Embora o modo de transmissão da doença de Hansen permanece incerto, a maioria dos investigadores pensam que M. leprae normalmente é transmitida de pessoa para pessoa por gotículas respiratórias. Estudos têm mostrado que a lepra pode ser transmitida aos seres humanos por tatus . Lepra não é conhecido por ser tanto sexualmente transmitidas ou altamente infeccioso após o tratamento. Aproximadamente 95% das pessoas são naturalmente imunes e sofredores não infecciosa depois de tão pouco como duas semanas de tratamento são.
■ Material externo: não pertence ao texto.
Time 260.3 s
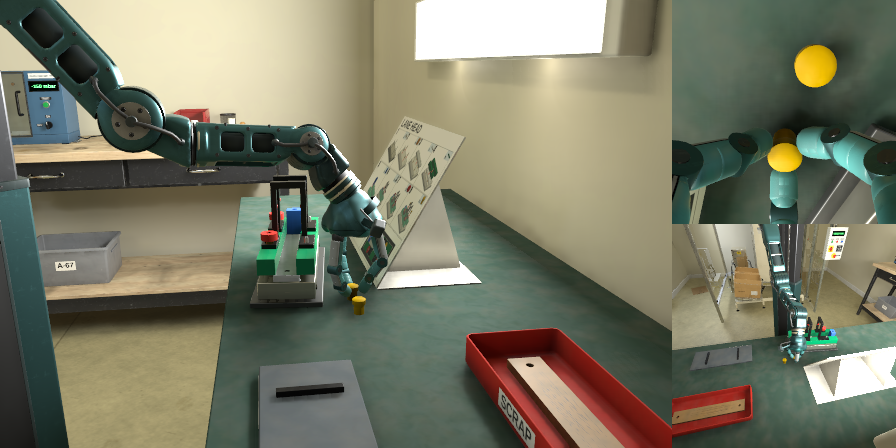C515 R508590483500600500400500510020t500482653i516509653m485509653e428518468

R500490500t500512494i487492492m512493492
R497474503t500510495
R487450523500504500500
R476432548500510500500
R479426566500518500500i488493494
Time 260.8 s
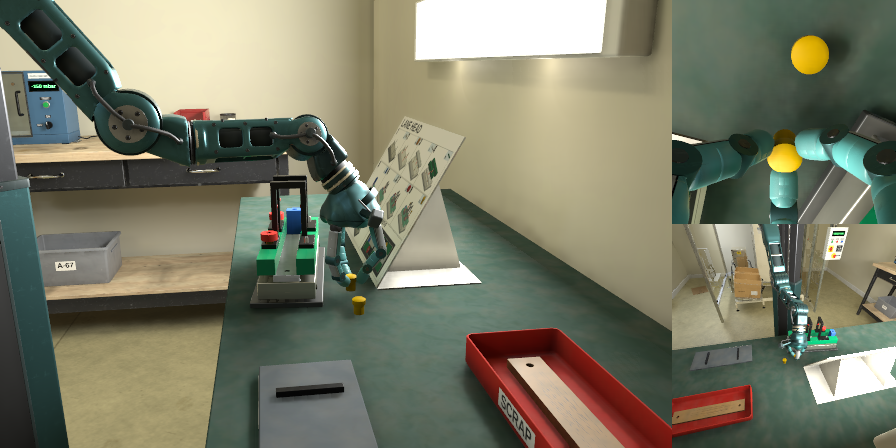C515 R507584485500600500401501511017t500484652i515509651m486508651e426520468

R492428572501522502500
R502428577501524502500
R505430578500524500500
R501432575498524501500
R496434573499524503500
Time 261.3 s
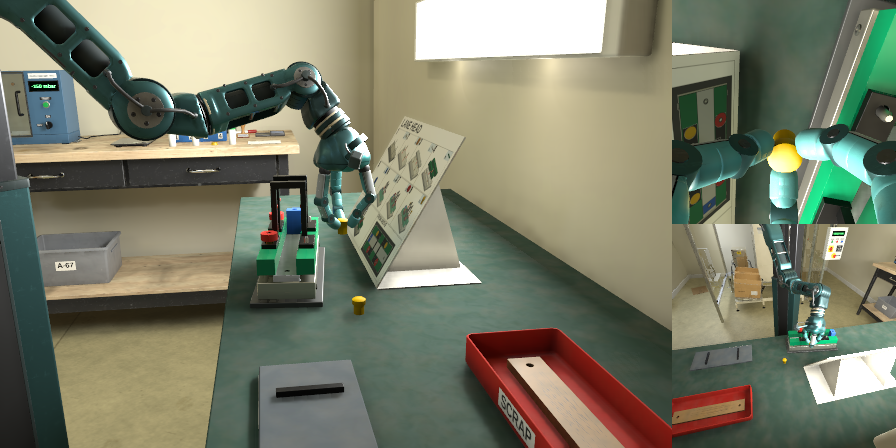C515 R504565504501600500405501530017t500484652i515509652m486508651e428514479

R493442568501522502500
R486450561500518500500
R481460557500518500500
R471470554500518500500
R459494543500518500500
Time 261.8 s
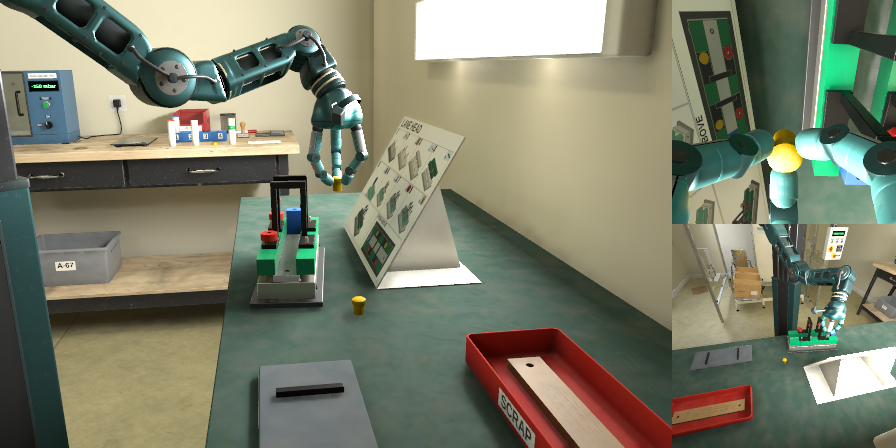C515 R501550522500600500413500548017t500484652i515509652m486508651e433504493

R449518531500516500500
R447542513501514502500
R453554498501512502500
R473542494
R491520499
O mínimo período de incubação relatado é tão curto quanto algumas semanas, com base na ocorrência muito ocasional de hanseníase entre crianças jovens. O período máximo de incubação é relatado como até 30 anos, ou mais, como foi observado entre os veteranos de guerra que se sabe terem sido expostos por períodos curtos em áreas endêmicas, mas caso contrário, vivendo em áreas não endêmicas. É geralmente aceite que o período médio de incubação é de três a cinco anos.

Fisiopatologia

O mecanismo de transmissão da doença é prolongado contato próximo e transmissão por gotícula nasal. Para além dos humanos, lepra tem sido observada em nove faixas tatu, (que, foi recentemente confirmada, estão entre as principais fontes de novos casos de hanseníase em americanos ), e três espécies de primatas. A bactéria também pode ser cultivado no laboratório por injecção nas almofadas plantares de ratinhos. Há evidências de que nem todas as pessoas que estão infectadas com M. leprae desenvolver hanseníase e fatores genéticos têm sido pensado para desempenhar um papel, devido à observação de agrupamento de hanseníase em torno de certas famílias, ea incapacidade de compreender por que determinados indivíduos desenvolvem hanseníase virchowiana, enquanto outros desenvolvem outros tipos de hanseníase. Estima-se que, devido a factores genéticos, apenas 5% da população é susceptível a lepra. Isto é principalmente porque o corpo é naturalmente imunes para as bactérias, e as pessoas que não se tornam infectadas experiência reacções alérgicas graves para a doença. No entanto, o papel dos factores genéticos não é completamente claro na determinação desta expressão clínica. Além disso, desnutrição e exposição prolongada a pessoas infectadas podem desempenhar um papel no desenvolvimento da doença declarada.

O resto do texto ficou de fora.